Technical Whitepaper

Optimizing Firing Position Usage for Survivability and Effectiveness in Artillery Shoot-and-Scoot Tactics

In shoot-and-scoot tactics, a common rule is that artillery units should not reuse firing positions; a more cautious rule is that they should not even pass near an old firing position when relocating.

The paper introduces this cautious rule to define a new variant of the traveling salesman problem: maximizing the number of firing positions while minimizing travel time under strict movement constraints. To tackle this, we develop greedy and randomized heuristic algorithms, along with methods to reduce problem size using graph theory. Our results show that repeated randomized runs yield good solutions quickly, and that problem reduction can further boost performance.

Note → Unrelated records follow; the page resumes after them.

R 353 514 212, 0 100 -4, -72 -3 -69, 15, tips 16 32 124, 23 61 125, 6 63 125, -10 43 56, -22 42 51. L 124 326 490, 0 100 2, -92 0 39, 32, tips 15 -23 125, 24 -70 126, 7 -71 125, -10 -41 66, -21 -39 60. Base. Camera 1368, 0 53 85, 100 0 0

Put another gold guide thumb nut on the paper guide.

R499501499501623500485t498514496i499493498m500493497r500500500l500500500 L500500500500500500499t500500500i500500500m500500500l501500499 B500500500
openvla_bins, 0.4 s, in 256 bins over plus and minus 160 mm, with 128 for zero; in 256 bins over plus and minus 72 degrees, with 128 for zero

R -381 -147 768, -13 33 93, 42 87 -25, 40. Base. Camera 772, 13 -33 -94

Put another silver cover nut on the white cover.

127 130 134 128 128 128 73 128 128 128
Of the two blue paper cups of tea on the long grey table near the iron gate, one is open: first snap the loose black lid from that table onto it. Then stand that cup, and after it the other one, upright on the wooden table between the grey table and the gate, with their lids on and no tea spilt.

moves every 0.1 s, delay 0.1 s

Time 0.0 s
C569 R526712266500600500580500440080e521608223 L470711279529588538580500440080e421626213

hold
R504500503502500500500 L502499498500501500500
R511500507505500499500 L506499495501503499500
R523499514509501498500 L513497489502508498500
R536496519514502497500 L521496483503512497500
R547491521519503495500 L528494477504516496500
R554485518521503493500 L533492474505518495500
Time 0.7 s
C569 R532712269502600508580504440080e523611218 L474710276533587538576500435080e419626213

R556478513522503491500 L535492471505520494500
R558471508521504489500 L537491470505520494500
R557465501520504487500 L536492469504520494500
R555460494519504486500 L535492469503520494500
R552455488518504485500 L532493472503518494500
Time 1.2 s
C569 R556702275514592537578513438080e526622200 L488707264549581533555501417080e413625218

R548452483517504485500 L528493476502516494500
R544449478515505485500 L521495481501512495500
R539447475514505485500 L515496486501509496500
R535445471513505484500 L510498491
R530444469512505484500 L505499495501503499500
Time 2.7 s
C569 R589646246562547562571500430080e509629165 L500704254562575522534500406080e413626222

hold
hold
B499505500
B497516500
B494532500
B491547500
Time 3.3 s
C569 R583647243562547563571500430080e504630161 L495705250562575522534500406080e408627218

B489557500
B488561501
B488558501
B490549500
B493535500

This highly technical paper was originally presented at the 2025 Ground Vehicle Systems Engineering and Technology Symposium (GVSETS) in the US. It was awarded Best Paper at the Autonomy, Artificial Intelligence & Robotics track at GVSETS 2025.

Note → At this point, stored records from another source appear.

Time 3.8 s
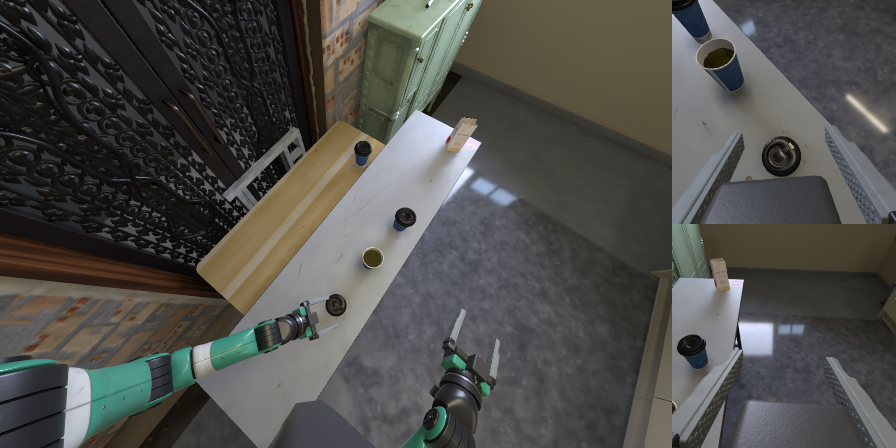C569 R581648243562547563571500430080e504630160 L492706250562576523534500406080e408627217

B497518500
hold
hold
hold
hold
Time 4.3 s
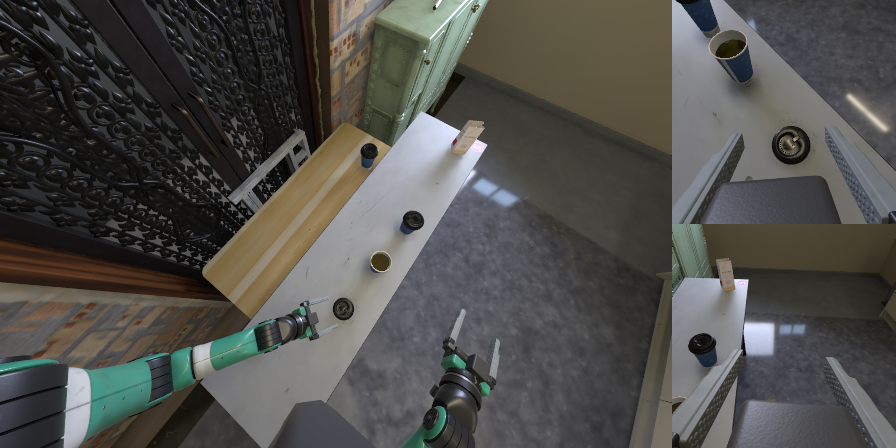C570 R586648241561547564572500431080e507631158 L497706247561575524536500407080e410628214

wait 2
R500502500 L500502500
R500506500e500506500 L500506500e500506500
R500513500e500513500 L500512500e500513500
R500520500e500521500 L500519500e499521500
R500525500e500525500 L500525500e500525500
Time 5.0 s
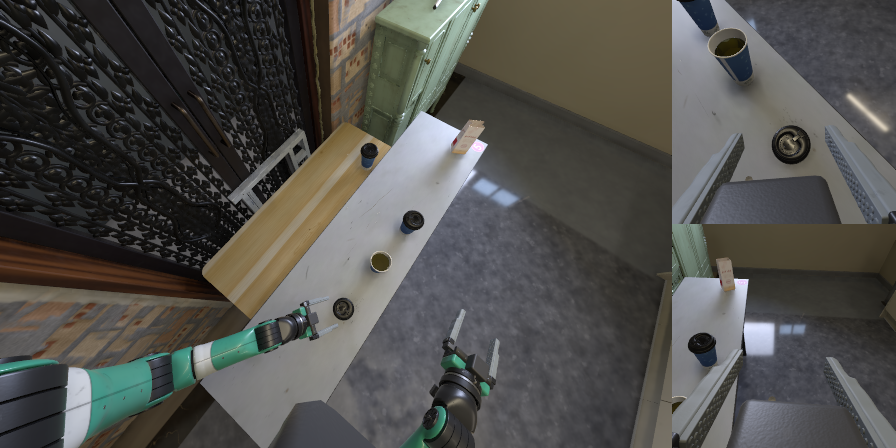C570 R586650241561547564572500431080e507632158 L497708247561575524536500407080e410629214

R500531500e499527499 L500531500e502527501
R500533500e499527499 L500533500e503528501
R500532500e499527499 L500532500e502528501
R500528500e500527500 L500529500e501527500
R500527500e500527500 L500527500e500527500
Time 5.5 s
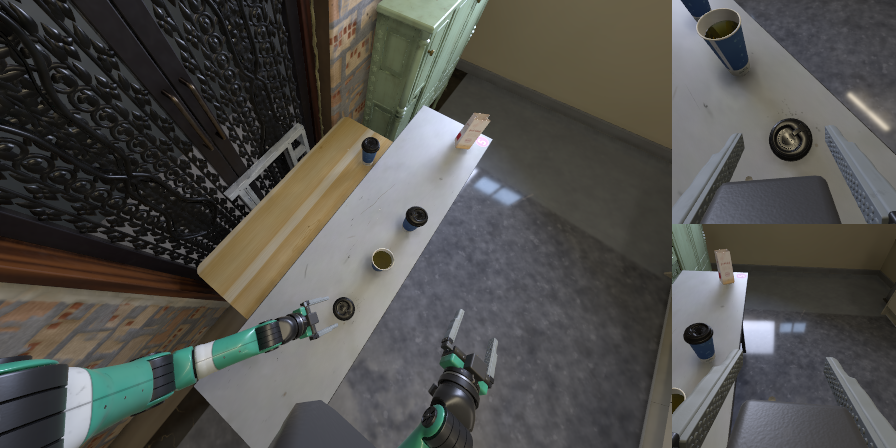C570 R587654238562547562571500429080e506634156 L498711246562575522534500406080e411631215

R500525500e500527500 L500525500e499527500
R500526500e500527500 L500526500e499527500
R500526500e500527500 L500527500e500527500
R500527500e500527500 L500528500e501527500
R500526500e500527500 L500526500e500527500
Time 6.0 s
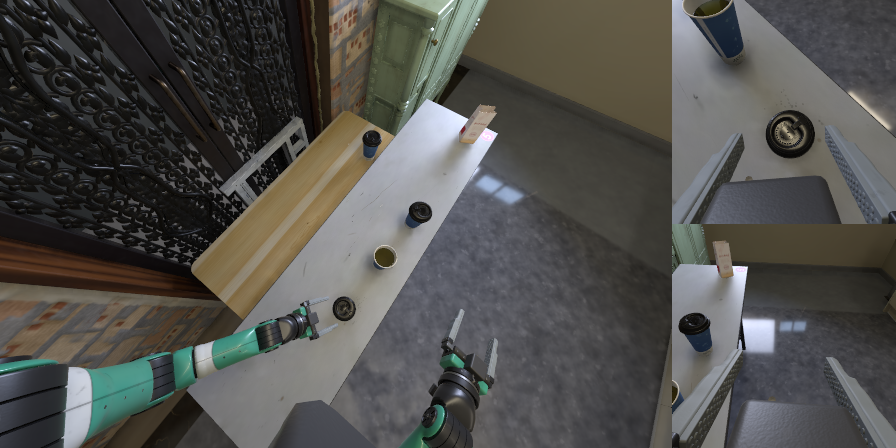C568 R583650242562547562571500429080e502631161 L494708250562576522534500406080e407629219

Authors: Thomas Jonsson Damgaard and Dr. Mikael Rittri from Carmenta Geospatial Technologies.

Introduction

Artillery has always played an important role in warfare, including modern warfare. “UAVs haven’t made artillery irrelevant, but in many cases they have made artillery systems more effective and precise”, a quote from Harry Lye. Lye highlights the importance of artillery systems in suppressing hostile forces, such as SEAD missions (Suppression of Enemy Air Defenses). However, Lye stresses that they are also vulnerable on the battlefield. We intend to build algorithms that improve the survivability of artillery systems in active combat by choosing which firing positions to use and in what order.

Shoot-and-Scoot Tactics

The advantages of artillery systems are their long range and their ability to fire beyond visual line of sight, allowing them to surprise the enemy. However, after the first rounds have been fired, the enemy can use counter-battery radar systems to analyze projectile trajectories to determine their source and respond with their own artillery, and the response may take only 5 to 12 minutes.

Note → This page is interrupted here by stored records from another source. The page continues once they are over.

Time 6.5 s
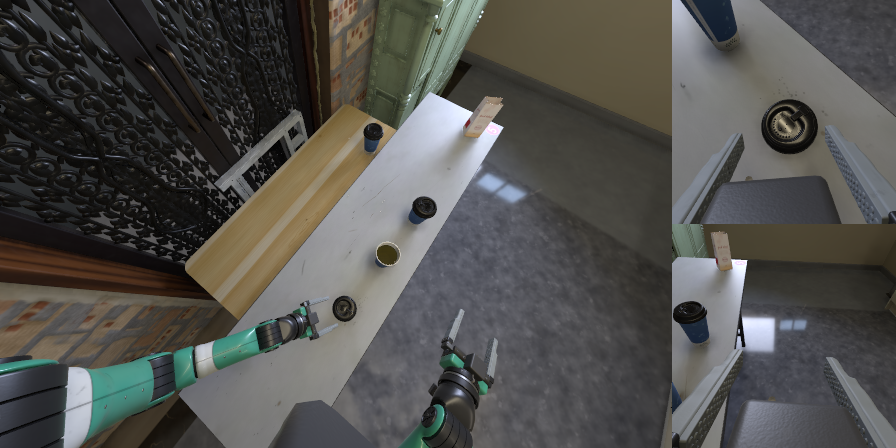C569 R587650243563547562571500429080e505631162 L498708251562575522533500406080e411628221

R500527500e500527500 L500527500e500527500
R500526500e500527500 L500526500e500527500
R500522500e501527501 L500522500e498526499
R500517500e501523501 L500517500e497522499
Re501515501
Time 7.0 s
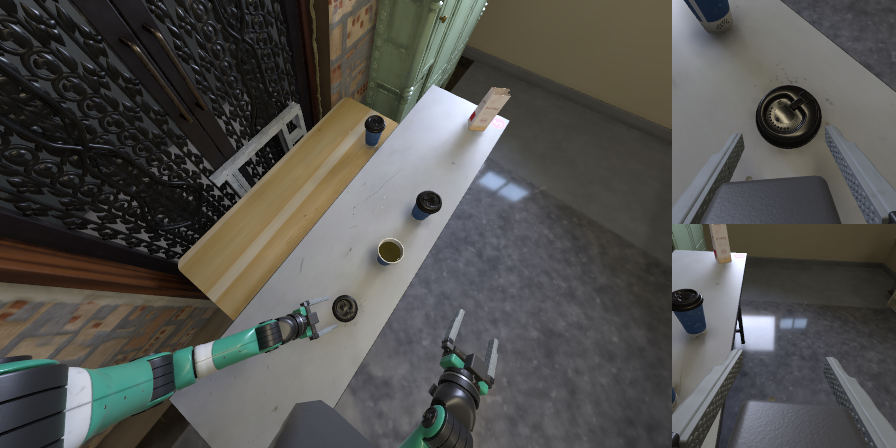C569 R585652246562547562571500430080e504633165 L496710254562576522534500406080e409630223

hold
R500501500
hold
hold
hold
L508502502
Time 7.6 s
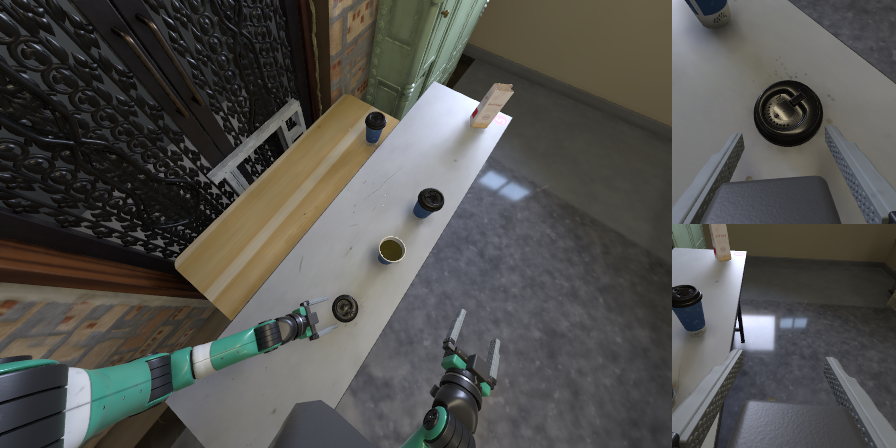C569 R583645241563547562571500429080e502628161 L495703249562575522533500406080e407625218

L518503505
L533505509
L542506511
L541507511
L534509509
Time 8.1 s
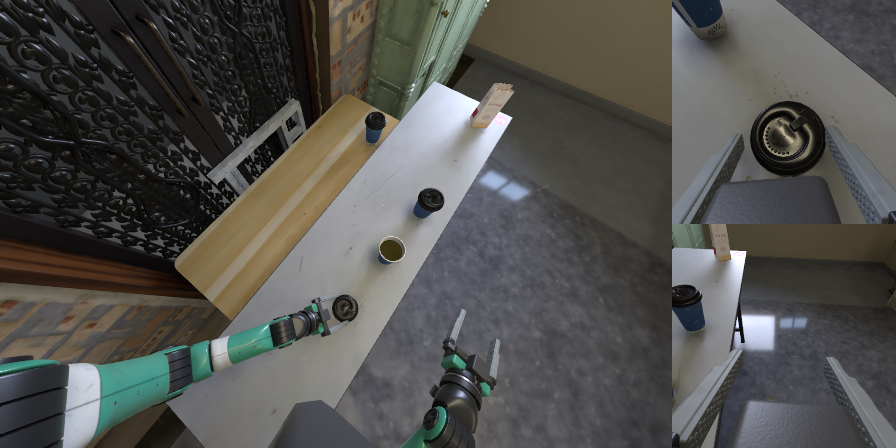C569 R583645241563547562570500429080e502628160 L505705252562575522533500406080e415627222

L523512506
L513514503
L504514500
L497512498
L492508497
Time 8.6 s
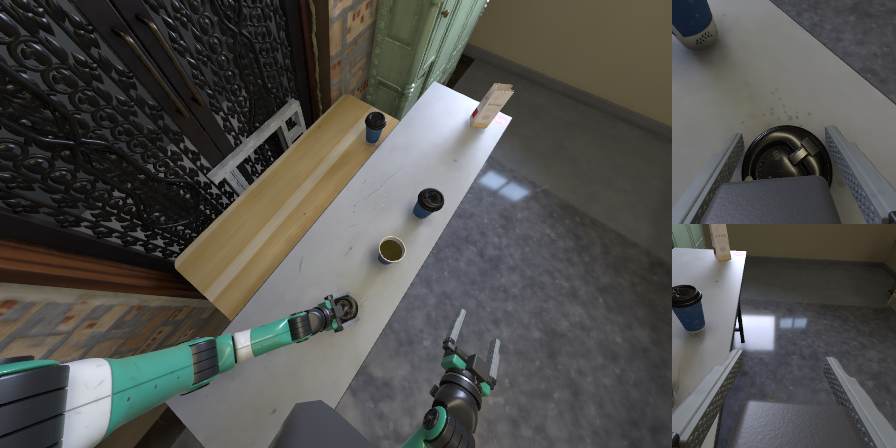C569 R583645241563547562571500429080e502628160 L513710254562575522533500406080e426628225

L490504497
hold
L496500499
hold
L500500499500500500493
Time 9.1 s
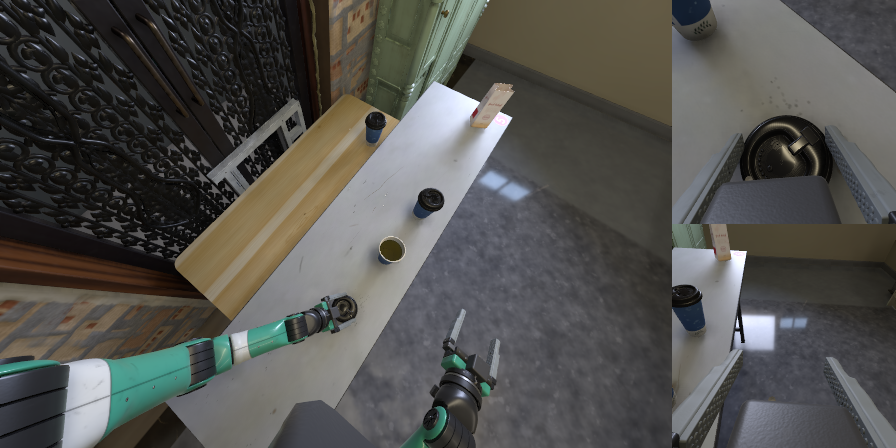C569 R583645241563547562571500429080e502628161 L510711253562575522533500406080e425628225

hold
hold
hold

For this reason, artillerymen use shoot-and-scoot tactics: First they find a good position to fire from. Then after firing a number of rounds, they quickly relocate about 500 meters to a different area to hide from incoming returned fire. Finally, they will move to a new position and repeat the process. By applying shoot-and-scoot tactics, Ukrainians can operate their howitzer fleet in a safer way.

There are modern artillery systems, such as the Archer system, that are designed for speed by using automatic reload systems and rapid emplacement and displacement of guns, and by being mounted on flexible terrain vehicles. These are the key elements of effective shoot-and-scoot efforts.

Conclusion

The traveling artilleryman problem is NP-hard, but we have developed two heuristic algorithms, Nearest Neighbor and Random Neighbor, that can produce good solutions reasonably fast for problems of modest size. We have also developed a simple “overgreedy” algorithm that calculates a lower bound of the solution cost for a given cardinality (number of positions used).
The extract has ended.